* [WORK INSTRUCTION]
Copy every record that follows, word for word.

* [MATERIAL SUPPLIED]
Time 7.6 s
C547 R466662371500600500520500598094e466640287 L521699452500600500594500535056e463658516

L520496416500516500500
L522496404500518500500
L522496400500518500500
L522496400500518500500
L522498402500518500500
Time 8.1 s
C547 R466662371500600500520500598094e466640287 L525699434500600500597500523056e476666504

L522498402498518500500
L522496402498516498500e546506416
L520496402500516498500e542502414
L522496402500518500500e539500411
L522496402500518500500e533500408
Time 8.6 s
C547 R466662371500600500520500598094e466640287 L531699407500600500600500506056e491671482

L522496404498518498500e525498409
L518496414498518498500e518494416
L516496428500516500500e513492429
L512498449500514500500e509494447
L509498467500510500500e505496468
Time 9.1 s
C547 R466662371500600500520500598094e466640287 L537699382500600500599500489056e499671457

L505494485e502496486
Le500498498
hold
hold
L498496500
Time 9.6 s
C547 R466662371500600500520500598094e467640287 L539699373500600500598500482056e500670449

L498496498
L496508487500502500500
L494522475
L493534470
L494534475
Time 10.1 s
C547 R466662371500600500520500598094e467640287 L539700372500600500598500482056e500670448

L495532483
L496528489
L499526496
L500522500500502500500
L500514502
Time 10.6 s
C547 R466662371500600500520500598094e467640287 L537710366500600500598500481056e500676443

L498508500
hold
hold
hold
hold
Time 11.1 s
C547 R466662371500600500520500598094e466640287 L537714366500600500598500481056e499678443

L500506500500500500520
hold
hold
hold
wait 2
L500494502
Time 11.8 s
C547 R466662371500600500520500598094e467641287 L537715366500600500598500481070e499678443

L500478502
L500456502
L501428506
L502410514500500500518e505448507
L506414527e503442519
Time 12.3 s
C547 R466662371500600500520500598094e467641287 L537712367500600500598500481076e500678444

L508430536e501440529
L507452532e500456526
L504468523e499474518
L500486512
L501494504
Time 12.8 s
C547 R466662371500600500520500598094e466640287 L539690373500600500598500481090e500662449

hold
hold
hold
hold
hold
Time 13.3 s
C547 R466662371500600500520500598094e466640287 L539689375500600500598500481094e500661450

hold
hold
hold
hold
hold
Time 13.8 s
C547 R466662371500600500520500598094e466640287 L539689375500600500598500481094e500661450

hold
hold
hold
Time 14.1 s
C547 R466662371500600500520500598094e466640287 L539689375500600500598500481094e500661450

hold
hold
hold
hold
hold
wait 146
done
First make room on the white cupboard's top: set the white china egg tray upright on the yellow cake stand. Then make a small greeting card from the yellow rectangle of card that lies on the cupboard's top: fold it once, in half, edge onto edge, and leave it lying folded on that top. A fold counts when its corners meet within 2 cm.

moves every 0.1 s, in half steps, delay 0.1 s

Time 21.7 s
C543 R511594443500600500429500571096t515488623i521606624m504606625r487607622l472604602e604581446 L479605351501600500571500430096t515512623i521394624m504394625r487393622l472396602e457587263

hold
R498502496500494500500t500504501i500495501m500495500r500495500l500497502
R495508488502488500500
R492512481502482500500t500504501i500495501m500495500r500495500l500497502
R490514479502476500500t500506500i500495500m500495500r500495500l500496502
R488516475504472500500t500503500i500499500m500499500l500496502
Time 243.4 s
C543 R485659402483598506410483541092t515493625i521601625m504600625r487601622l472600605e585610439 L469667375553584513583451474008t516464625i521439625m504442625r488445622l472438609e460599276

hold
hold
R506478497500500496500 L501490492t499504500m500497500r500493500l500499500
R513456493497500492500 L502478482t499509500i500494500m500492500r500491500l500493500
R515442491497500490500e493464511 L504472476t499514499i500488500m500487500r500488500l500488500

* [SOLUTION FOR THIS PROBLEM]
Time 7.6 s
C547 R466662371500600500520500598094e466640287 L521699452500600500594500535056e463658516

L520496416500516500500
L522496404500518500500
L522496400500518500500
L522496400500518500500
L522498402500518500500
Time 8.1 s
C547 R466662371500600500520500598094e466640287 L525699434500600500597500523056e476666504

L522498402498518500500
L522496402498516498500e546506416
L520496402500516498500e542502414
L522496402500518500500e539500411
L522496402500518500500e533500408
Time 8.6 s
C547 R466662371500600500520500598094e466640287 L531699407500600500600500506056e491671482

L522496404498518498500e525498409
L518496414498518498500e518494416
L516496428500516500500e513492429
L512498449500514500500e509494447
L509498467500510500500e505496468
Time 9.1 s
C547 R466662371500600500520500598094e466640287 L537699382500600500599500489056e499671457

L505494485e502496486
Le500498498
hold
hold
L498496500
Time 9.6 s
C547 R466662371500600500520500598094e467640287 L539699373500600500598500482056e500670449

L498496498
L496508487500502500500
L494522475
L493534470
L494534475
Time 10.1 s
C547 R466662371500600500520500598094e467640287 L539700372500600500598500482056e500670448

L495532483
L496528489
L499526496
L500522500500502500500
L500514502
Time 10.6 s
C547 R466662371500600500520500598094e467640287 L537710366500600500598500481056e500676443

L498508500
hold
hold
hold
hold
Time 11.1 s
C547 R466662371500600500520500598094e466640287 L537714366500600500598500481056e499678443

L500506500500500500520
hold
hold
hold
wait 2
L500494502
Time 11.8 s
C547 R466662371500600500520500598094e467641287 L537715366500600500598500481070e499678443

L500478502
L500456502
L501428506
L502410514500500500518e505448507
L506414527e503442519
Time 12.3 s
C547 R466662371500600500520500598094e467641287 L537712367500600500598500481076e500678444

L508430536e501440529
L507452532e500456526
L504468523e499474518
L500486512
L501494504
Time 12.8 s
C547 R466662371500600500520500598094e466640287 L539690373500600500598500481090e500662449

hold
hold
hold
hold
hold
Time 13.3 s
C547 R466662371500600500520500598094e466640287 L539689375500600500598500481094e500661450

hold
hold
hold
hold
hold
Time 13.8 s
C547 R466662371500600500520500598094e466640287 L539689375500600500598500481094e500661450

hold
hold
hold
Time 14.1 s
C547 R466662371500600500520500598094e466640287 L539689375500600500598500481094e500661450

hold
hold
hold
hold
hold
wait 146
done
First make room on the white cupboard's top: set the white china egg tray upright on the yellow cake stand. Then make a small greeting card from the yellow rectangle of card that lies on the cupboard's top: fold it once, in half, edge onto edge, and leave it lying folded on that top. A fold counts when its corners meet within 2 cm.

moves every 0.1 s, in half steps, delay 0.1 s

Time 21.7 s
C543 R511594443500600500429500571096t515488623i521606624m504606625r487607622l472604602e604581446 L479605351501600500571500430096t515512623i521394624m504394625r487393622l472396602e457587263

hold
R498502496500494500500t500504501i500495501m500495500r500495500l500497502
R495508488502488500500
R492512481502482500500t500504501i500495501m500495500r500495500l500497502
R490514479502476500500t500506500i500495500m500495500r500495500l500496502
R488516475504472500500t500503500i500499500m500499500l500496502
Time 243.4 s
C543 R485659402483598506410483541092t515493625i521601625m504600625r487601622l472600605e585610439 L469667375553584513583451474008t516464625i521439625m504442625r488445622l472438609e460599276

hold
hold
R506478497500500496500 L501490492t499504500m500497500r500493500l500499500
R513456493497500492500 L502478482t499509500i500494500m500492500r500491500l500493500
R515442491497500490500e493464511 L504472476t499514499i500488500m500487500r500488500l500488500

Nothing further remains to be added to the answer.